Zach Stein-Perlman 6 Sep 2024 20:11 UTC
4 points
2
in reply to: Raemon’s comment on: Zach Stein-Perlman’s Shortform
1. I tentatively think this is a high-priority ask
2. Capabilities research isn’t a monolith and improving capabilities without increasing spooky black-box reasoning seems pretty fine
3. If you’re right, I think the upshot is (a) Anthropic should figure out whether to publish stuff rather than let it languish and/or (b) it would be better for lots of Anthropic safety researchers to instead do research that’s safe to share (rather than research that only has value if Anthropic wins the race)

Zach Stein-Perlman 6 Sep 2024 19:30 UTC
28 points
12
on: Zach Stein-Perlman’s Shortform
I was recently surprised to notice that Anthropic doesn’t seem to have a commitment to publish its safety research.^[1] It has a huge safety team but has only published ~5 papers this year (plus an evals report). So probably it has lots of safety research it’s not publishing. E.g. my impression is that it’s not publishing its scalable oversight and especially adversarial robustness and inference-time misuse prevention research.

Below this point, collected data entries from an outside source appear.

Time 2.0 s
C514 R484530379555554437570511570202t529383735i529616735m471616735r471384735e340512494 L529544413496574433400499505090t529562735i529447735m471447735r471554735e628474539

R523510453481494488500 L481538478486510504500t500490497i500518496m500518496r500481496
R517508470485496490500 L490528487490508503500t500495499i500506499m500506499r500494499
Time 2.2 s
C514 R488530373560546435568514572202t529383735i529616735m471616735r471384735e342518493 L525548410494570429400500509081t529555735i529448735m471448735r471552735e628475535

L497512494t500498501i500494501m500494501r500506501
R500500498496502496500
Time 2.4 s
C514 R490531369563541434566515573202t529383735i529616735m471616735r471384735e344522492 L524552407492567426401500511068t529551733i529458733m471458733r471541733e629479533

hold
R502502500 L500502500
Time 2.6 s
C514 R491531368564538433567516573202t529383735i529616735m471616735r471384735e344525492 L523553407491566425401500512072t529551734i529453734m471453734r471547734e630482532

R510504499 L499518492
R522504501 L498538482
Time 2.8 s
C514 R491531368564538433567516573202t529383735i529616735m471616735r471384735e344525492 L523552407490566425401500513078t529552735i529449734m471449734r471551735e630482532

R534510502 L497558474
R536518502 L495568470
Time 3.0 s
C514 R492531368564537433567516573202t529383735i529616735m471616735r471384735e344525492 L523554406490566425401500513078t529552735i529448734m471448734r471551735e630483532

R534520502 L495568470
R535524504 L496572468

Not-publishing-safety-research is consistent with Anthropic prioritizing the win the race goal over the help all labs improve safety goal, insofar as the research is commercially advantageous. (Insofar as it’s not, not-publishing-safety-reseach is baffling.)
Maybe it would be better if Anthropic published ~all of its safety research, including product-y stuff like adversarial robustness such that others can copy its practices.
(I think this is not a priority for me to investigate but I’m interested in info and takes.)
[Edit: in some cases you can achieve most of the benefit with little downside except losing commercial advantage by sharing your research/techniques with other labs, nonpublicly.]
1. ^
  I failed to find good sources saying Anthropic publishes its safety research. I did find:
  https://www.anthropic.com/research says “we . . . share what we learn [on safety].”
  President Daniela Amodei said “we publish our safety research” on a podcast once.
  Cofounder Nick Joseph said this on a podcast recently (seems false but it’s just a podcast so that’s not so bad):
  > we publish our safety research, so in some ways we’re making it as easy as we can for [other labs]. We’re like, “Here’s all the safety research we’ve done. Here’s as much detail as we can give about it. Please go reproduce it.”
  Edit: also cofounder Chris Olah said “we consider all releases on a case by case basis, weighing expected safety benefit against capabilities/acceleratory risk.” But he seems to be saying that safety benefit > social cost is a necessary condition for publishing, not necessarily that the policy is to publish all such research.

Zach Stein-Perlman 4 Sep 2024 22:09 UTC
9 points
3
in reply to: nikola’s comment on: nikola’s Shortform
OpenAI has never (to my knowledge) made public statements about not using AI to automate AI research
I agree.
Another source:
OpenAI intends to use Strawberry to perform research. . . .
Among the capabilities OpenAI is aiming Strawberry at is performing long-horizon tasks (LHT), the document says, referring to complex tasks that require a model to plan ahead and perform a series of actions over an extended period of time, the first source explained.
To do so, OpenAI is creating, training and evaluating the models on what the company calls a “deep-research” dataset, according to the OpenAI internal documentation. . . .
OpenAI specifically wants its models to use these capabilities to conduct research by browsing the web autonomously with the assistance of a “CUA,” or a computer-using agent, that can take actions based on its findings, according to the document and one of the sources. OpenAI also plans to test its capabilities on doing the work of software and machine learning engineers.